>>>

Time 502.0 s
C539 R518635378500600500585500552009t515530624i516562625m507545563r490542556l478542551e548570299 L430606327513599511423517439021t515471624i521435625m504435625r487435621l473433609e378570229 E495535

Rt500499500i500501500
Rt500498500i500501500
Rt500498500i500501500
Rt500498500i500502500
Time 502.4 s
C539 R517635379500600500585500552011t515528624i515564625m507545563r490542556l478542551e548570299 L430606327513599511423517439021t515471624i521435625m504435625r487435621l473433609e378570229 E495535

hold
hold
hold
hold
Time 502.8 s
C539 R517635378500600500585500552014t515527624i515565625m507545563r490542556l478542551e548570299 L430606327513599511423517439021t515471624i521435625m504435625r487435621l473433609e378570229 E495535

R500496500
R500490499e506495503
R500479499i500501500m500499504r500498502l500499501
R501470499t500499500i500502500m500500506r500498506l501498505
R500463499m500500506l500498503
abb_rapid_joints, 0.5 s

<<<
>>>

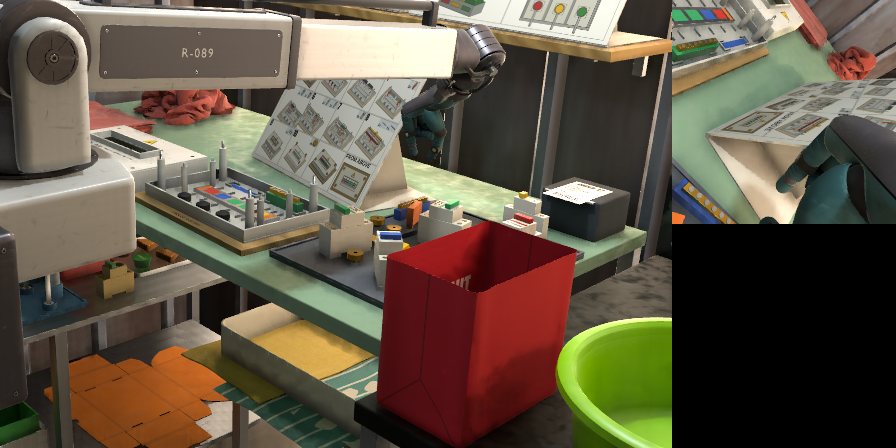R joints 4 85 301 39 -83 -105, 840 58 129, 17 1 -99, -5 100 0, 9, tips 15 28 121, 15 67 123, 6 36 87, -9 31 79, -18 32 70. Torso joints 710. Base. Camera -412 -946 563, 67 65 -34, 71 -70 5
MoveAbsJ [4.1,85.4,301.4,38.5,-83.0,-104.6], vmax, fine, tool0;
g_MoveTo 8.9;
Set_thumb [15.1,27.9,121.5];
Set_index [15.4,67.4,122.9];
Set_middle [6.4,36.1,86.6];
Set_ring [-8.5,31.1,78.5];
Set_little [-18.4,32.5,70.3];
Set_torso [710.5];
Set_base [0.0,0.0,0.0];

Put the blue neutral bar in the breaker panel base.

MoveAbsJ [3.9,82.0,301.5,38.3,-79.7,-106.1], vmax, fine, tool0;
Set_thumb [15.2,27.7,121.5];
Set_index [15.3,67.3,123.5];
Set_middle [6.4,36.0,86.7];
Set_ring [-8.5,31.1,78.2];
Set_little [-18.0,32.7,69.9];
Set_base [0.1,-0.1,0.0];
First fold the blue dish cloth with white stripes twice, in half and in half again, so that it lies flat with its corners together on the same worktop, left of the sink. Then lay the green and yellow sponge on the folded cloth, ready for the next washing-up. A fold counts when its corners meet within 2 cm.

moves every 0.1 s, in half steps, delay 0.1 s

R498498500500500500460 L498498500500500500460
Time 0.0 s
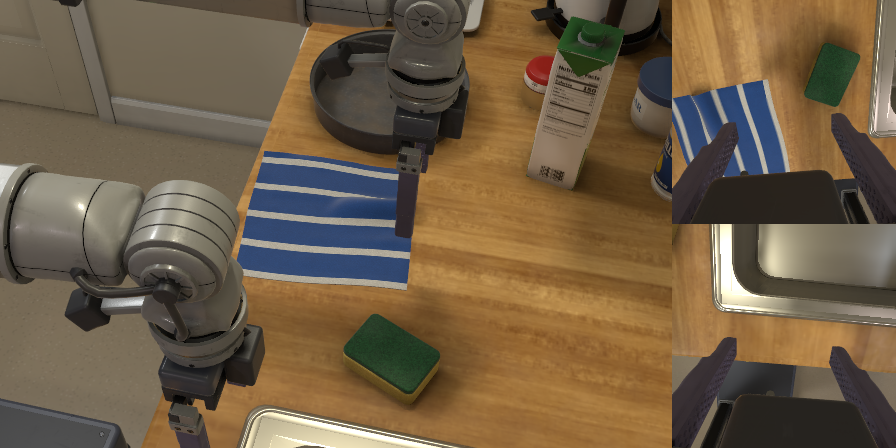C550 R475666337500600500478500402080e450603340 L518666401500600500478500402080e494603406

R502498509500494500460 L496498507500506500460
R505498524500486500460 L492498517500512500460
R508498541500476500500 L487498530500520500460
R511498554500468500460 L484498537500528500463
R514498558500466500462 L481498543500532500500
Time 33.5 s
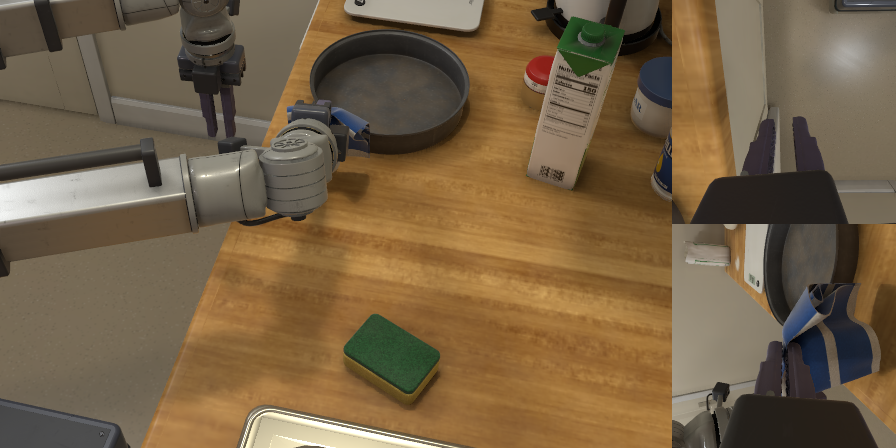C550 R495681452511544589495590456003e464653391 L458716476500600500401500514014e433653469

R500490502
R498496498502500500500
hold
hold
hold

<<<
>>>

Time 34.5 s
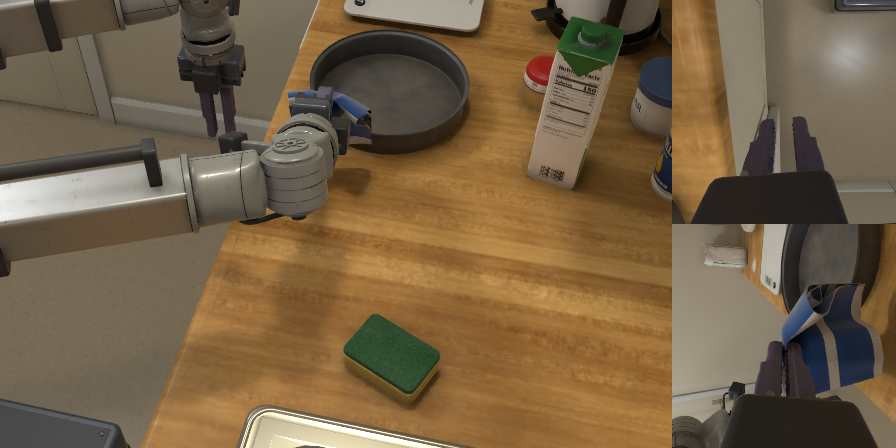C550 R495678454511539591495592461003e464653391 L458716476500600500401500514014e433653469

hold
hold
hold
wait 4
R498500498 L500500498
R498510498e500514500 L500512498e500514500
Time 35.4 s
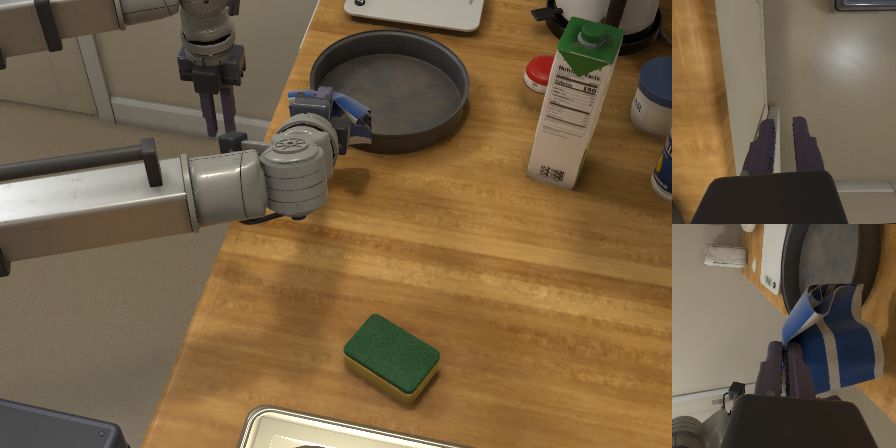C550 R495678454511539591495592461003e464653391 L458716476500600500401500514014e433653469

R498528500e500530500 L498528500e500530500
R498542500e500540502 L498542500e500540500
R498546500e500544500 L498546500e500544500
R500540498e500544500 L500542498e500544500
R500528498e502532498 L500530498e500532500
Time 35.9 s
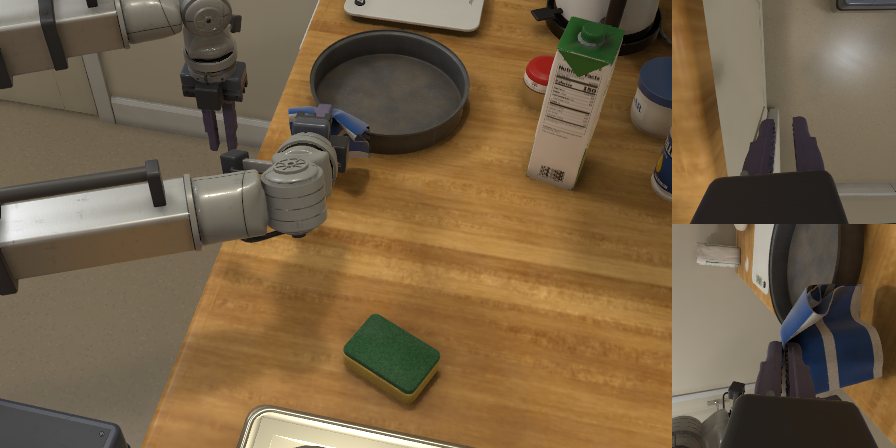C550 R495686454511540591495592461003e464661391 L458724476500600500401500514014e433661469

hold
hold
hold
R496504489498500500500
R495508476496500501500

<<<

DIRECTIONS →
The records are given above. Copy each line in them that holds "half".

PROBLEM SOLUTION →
First fold the blue dish cloth with white stripes twice, in half and in half again, so that it lies flat with its corners together on the same worktop, left of the sink. Then lay the green and yellow sponge on the folded cloth, ready for the next washing-up. A fold counts when its corners meet within 2 cm.
moves every 0.1 s, in half steps, delay 0.1 s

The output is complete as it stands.